Op 1 januari 2015 is de Invoeringswet Participatiewet in werking getreden. Met deze wet zijn wijzigingen aangebracht in onder meer de Wet Sociale Werkvoorziening (Wsw). Op grond van het overgangsrecht blijft op deze zaak het recht van toepassing zoals dat gold vóór 1 januari 2015.
1.2.
Appellante is sinds 1 maart 1976, met een onderbreking van de jaren 2000 tot 2002, werkzaam geweest bij de [groep] op grond van de Wsw, laatstelijk in de functie van schoonmaakster. In 2010 is in het kader van de Wsw beslist dat de indicatie doorloopt tot
6 augustus 2020.
1.3.
Bij besluit van 1 oktober 2013 heeft het Uwv beslist dat appellante niet langer tot de doelgroep van de Wsw behoort en om die reden geen Wsw-indicatie krijgt.
1.4.
Bij besluit van 21 januari 2014 (bestreden besluit) heeft het Uwv het daartegen door appellante ingediende bezwaarschrift ongegrond verklaard.
2. Bij de aangevallen uitspraak heeft de rechtbank het beroep van appellante tegen het bestreden besluit ongegrond verklaard.
3.1.
Appellante heeft in hoger beroep aangevoerd dat zij wel tot de doelgroep van de Wsw behoort. In dat kader stelt appellante dat zij met de juiste begeleiding wel tot het verrichten van arbeid in Wsw-verband in staat is. Appellante betwist dat zij meer dan vijftien procent van de arbeidstijd aan begeleiding nodig heeft.

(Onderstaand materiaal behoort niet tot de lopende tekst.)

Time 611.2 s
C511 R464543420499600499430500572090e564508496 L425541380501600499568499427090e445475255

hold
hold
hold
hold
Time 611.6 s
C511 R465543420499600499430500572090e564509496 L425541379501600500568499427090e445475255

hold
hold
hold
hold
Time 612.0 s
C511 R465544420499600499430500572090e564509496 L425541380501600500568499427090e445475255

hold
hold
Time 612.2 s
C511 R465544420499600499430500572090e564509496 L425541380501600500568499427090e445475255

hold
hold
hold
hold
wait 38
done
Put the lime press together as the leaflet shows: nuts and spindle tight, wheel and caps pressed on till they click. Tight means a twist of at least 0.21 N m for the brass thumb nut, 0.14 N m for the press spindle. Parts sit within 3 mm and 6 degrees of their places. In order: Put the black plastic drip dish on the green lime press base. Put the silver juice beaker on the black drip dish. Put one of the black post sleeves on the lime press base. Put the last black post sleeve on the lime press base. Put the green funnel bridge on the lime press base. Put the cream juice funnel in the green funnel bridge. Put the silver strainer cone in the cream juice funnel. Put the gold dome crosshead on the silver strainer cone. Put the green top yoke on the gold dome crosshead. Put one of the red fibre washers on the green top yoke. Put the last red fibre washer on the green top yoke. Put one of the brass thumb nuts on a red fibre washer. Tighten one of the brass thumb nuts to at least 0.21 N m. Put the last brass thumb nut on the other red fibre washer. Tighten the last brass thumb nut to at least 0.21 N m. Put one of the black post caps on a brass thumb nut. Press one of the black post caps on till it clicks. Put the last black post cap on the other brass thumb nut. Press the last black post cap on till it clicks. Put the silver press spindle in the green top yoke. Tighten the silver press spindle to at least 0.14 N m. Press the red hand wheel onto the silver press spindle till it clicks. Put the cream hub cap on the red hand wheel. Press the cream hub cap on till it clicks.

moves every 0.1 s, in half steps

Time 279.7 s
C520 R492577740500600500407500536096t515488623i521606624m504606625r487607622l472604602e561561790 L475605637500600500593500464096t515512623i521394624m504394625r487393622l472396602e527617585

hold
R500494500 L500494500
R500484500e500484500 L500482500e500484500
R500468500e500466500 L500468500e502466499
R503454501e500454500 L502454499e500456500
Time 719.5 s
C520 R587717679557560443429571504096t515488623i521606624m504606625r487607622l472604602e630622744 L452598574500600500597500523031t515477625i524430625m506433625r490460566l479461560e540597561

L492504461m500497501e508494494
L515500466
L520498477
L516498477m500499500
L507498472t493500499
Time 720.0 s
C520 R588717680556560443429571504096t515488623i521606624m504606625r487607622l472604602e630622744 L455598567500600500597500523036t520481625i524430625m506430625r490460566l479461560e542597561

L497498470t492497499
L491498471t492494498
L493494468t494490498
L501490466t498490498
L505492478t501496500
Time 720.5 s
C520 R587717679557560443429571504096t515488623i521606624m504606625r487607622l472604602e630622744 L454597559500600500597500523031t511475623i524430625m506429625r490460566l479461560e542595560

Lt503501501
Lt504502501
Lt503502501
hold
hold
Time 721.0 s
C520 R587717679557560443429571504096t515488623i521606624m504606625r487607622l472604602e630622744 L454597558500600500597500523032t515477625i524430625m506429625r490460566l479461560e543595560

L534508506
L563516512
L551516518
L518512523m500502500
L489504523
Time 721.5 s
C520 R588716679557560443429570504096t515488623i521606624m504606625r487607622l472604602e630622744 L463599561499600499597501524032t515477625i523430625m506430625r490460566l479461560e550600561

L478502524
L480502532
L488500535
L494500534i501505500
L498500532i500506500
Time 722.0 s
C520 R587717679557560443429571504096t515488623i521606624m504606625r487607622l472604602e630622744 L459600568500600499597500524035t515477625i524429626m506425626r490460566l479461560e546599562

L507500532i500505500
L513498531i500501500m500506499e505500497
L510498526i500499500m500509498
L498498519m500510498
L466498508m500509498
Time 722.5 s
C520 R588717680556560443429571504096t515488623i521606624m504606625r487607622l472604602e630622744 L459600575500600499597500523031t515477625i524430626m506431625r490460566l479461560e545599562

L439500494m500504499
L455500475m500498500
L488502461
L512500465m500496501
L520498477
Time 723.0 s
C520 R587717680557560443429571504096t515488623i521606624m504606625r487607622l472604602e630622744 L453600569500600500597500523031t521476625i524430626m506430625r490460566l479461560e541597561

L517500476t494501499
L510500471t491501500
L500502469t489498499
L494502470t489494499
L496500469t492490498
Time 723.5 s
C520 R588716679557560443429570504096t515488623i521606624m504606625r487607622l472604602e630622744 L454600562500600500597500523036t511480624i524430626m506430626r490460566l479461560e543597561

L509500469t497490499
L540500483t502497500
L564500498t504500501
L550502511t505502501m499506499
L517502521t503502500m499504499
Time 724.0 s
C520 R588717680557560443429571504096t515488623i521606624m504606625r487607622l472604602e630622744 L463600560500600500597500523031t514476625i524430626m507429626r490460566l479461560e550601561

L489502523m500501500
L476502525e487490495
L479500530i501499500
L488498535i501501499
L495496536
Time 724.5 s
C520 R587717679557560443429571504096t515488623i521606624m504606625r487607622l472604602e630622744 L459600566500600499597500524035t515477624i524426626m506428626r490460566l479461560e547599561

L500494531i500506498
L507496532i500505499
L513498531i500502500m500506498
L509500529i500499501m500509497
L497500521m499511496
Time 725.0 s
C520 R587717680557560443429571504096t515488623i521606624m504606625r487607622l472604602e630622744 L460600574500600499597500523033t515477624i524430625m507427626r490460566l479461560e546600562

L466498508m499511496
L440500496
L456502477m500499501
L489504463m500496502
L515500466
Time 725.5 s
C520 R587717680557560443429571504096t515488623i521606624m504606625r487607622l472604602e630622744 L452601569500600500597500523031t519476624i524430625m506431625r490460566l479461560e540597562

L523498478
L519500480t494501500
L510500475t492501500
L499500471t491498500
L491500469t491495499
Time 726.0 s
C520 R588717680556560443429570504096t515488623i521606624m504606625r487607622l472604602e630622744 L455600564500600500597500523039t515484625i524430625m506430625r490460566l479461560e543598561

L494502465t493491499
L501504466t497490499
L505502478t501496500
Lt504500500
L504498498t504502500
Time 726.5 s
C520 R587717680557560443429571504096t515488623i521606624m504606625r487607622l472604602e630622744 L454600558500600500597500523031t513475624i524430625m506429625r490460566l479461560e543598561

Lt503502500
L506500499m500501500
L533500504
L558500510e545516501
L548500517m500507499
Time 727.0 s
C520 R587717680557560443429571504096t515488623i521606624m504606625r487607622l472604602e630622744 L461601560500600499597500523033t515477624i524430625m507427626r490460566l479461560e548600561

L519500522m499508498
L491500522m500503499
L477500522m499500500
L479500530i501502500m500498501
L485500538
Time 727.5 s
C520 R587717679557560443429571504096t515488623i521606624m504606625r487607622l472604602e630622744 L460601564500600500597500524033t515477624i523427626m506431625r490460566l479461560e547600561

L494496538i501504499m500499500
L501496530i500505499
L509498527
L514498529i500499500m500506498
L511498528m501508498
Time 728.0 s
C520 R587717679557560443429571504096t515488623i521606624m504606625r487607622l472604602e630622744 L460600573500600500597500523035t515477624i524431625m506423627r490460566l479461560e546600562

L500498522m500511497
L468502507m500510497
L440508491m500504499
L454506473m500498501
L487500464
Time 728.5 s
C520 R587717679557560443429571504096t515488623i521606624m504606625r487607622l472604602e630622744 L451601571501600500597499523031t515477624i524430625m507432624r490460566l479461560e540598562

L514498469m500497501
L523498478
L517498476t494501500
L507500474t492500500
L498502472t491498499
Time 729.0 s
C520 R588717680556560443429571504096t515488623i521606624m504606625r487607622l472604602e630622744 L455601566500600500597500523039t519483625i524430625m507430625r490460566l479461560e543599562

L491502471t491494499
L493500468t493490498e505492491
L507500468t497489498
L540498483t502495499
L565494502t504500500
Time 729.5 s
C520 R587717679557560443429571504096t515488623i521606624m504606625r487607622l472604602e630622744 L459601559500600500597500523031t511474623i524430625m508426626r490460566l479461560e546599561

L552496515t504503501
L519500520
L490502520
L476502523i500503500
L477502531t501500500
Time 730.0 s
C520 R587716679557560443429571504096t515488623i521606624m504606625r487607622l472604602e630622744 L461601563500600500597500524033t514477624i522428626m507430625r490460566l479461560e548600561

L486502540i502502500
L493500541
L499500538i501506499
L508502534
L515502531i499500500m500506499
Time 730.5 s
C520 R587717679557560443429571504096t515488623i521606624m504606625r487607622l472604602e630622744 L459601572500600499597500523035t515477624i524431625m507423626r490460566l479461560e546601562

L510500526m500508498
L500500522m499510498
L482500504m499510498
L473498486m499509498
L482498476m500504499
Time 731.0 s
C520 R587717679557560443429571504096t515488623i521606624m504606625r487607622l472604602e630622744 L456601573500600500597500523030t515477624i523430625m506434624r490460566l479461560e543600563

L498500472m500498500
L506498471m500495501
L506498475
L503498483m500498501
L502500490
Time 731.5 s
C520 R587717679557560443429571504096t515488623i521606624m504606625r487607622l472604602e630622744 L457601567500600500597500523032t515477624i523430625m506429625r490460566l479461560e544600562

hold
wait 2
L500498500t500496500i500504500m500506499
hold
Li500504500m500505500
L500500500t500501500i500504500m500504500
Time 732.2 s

4. De Raad komt tot de volgende beoordeling.
4.1.
Het beslisschema dat is opgenomen in de bijlage bij artikel 3 van het Besluit uitvoering sociale werkvoorziening en begeleid werken, bepaalt, wat betreft de beslissing of de aanvrager tot de Wsw-doelgroep behoort in stap drie dat de aanvrager in staat moet zijn arbeid te verrichten met behulp van aanpassingen. In stap zes is bepaald dat de noodzakelijke persoonlijke werkbegeleiding voor de aanvrager beperkt dient te blijven tot maximaal vijftien procent van de te werken arbeidstijd.
4.2.
Uit het advies van 5 april 2013 van de psycholoog, het oordeel van de bedrijfsarts van
18 juli 2013, het arbeidsdeskundig onderzoek van 23 september 2013 en de medische rapportage van de verzekeringsarts in bezwaar van 17 december 2013, komt naar voren dat voor appellante de mate van begeleiding die in het kader van de Wsw kan worden geboden bij de uitoefening van de werkzaamheden niet volstaat. Appellante heeft de inhoud van deze medische stukken niet betwist, noch medische stukken overgelegd die een ander licht werpen op de grote begeleidingsbehoefte van appellante. De Raad ziet geen reden deze onderzoeksresultaten niet te volgen. Appellante heeft externe factoren genoemd, zoals de gang van zaken rondom het overlijden van haar moeder en een vermeende tekortschietende begeleiding door de [groep], die volgens haar invloed hebben gehad op haar arbeidscapaciteiten. De strekking van de diverse medische onderzoeken in aanmerking genomen, ziet de Raad daar - hoe vervelend ook voor appellante na bijna 40 jaar in
Wsw-verband te hebben gewerkt - onvoldoende aanleiding in om te oordelen dat appellante zonder invloed van deze externe factoren wel aan de criteria van de Wsw kan voldoen.
4.3.
Het voorgaande leidt tot de conclusie dat het hoger beroep van appellante niet slaagt, zodat de aangevallen uitspraak moet worden bevestigd.
5. Voor een veroordeling in de proceskosten bestaat geen aanleiding.

BESLISSING

De Centrale Raad van Beroep bevestigt de aangevallen uitspraak.
Deze uitspraak is gedaan door B.J. van de Griend, in tegenwoordigheid van B. Fotchind als griffier. De beslissing is uitgesproken in het openbaar op 21 januari 2016.